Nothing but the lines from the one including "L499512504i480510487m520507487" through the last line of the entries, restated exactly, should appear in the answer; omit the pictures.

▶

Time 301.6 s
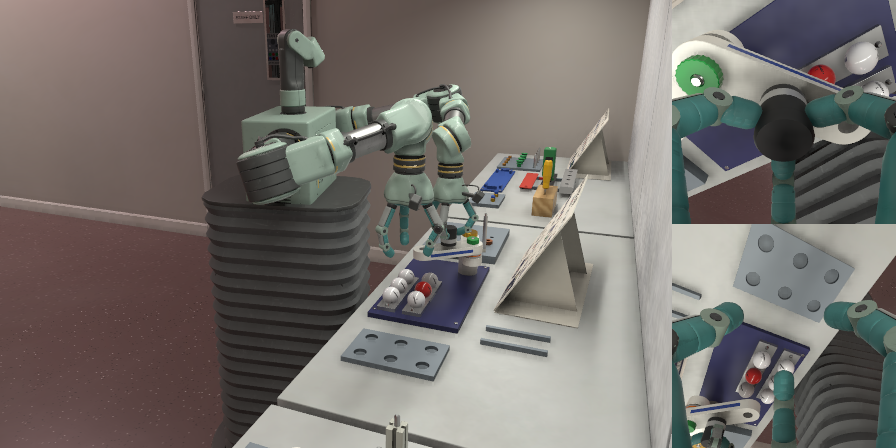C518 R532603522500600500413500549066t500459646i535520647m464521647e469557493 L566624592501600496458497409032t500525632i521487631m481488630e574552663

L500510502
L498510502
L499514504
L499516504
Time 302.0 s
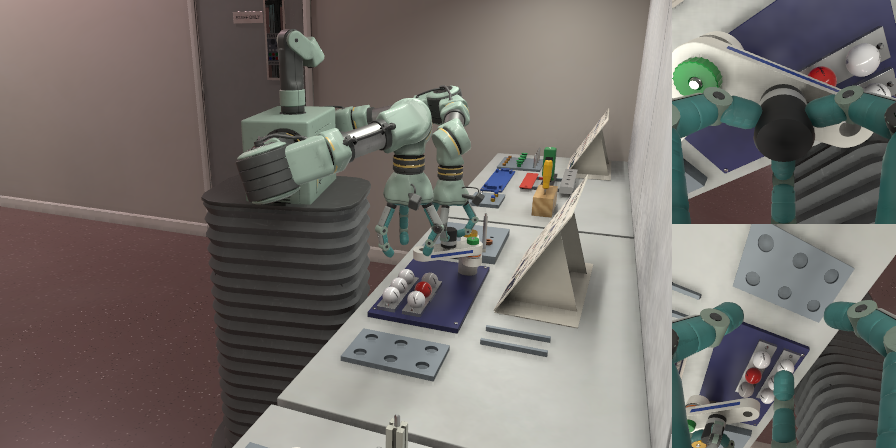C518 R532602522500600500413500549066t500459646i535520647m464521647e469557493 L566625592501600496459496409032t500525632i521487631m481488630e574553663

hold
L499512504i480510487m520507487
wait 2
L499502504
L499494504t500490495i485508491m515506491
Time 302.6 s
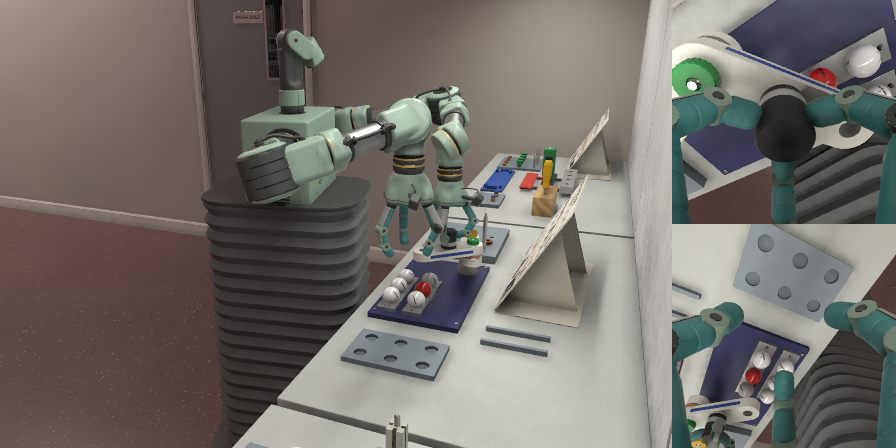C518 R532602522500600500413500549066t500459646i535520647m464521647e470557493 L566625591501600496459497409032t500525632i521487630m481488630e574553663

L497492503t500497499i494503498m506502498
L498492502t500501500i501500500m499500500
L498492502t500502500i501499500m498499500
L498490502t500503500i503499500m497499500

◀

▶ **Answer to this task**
L499512504i480510487m520507487
wait 2
L499502504
L499494504t500490495i485508491m515506491
Time 302.6 s
C518 R532602522500600500413500549066t500459646i535520647m464521647e470557493 L566625591501600496459497409032t500525632i521487630m481488630e574553663

L497492503t500497499i494503498m506502498
L498492502t500501500i501500500m499500500
L498492502t500502500i501499500m498499500
L498490502t500503500i503499500m497499500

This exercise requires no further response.